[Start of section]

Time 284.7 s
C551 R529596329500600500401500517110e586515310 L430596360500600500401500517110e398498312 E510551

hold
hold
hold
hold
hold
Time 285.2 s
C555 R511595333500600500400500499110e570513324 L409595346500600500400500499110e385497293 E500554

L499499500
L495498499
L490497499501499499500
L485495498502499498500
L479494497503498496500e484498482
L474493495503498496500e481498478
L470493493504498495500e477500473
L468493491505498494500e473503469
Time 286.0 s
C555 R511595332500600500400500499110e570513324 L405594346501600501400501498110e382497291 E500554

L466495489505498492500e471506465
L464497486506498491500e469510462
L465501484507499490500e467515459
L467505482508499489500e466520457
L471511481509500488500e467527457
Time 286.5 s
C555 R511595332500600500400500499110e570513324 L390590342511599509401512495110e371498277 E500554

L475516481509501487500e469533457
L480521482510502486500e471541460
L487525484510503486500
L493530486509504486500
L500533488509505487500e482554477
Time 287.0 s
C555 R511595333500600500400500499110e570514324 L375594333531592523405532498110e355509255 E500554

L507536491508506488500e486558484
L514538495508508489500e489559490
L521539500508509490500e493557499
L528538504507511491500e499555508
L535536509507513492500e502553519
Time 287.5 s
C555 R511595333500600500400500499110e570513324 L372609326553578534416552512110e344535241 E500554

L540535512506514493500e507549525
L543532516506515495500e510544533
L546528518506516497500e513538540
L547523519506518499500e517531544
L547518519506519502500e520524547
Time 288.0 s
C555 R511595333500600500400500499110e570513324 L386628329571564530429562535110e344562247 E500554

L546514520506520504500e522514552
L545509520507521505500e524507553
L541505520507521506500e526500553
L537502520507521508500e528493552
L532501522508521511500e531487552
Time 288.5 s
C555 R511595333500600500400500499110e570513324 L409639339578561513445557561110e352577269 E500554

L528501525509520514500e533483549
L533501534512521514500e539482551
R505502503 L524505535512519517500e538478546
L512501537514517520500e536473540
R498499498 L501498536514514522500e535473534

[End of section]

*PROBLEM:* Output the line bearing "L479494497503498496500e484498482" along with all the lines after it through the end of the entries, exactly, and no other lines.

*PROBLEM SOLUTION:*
L479494497503498496500e484498482
L474493495503498496500e481498478
L470493493504498495500e477500473
L468493491505498494500e473503469
Time 286.0 s
C555 R511595332500600500400500499110e570513324 L405594346501600501400501498110e382497291 E500554

L466495489505498492500e471506465
L464497486506498491500e469510462
L465501484507499490500e467515459
L467505482508499489500e466520457
L471511481509500488500e467527457
Time 286.5 s
C555 R511595332500600500400500499110e570513324 L390590342511599509401512495110e371498277 E500554

L475516481509501487500e469533457
L480521482510502486500e471541460
L487525484510503486500
L493530486509504486500
L500533488509505487500e482554477
Time 287.0 s
C555 R511595333500600500400500499110e570514324 L375594333531592523405532498110e355509255 E500554

L507536491508506488500e486558484
L514538495508508489500e489559490
L521539500508509490500e493557499
L528538504507511491500e499555508
L535536509507513492500e502553519
Time 287.5 s
C555 R511595333500600500400500499110e570513324 L372609326553578534416552512110e344535241 E500554

L540535512506514493500e507549525
L543532516506515495500e510544533
L546528518506516497500e513538540
L547523519506518499500e517531544
L547518519506519502500e520524547
Time 288.0 s
C555 R511595333500600500400500499110e570513324 L386628329571564530429562535110e344562247 E500554

L546514520506520504500e522514552
L545509520507521505500e524507553
L541505520507521506500e526500553
L537502520507521508500e528493552
L532501522508521511500e531487552
Time 288.5 s
C555 R511595333500600500400500499110e570513324 L409639339578561513445557561110e352577269 E500554

L528501525509520514500e533483549
L533501534512521514500e539482551
R505502503 L524505535512519517500e538478546
L512501537514517520500e536473540
R498499498 L501498536514514522500e535473534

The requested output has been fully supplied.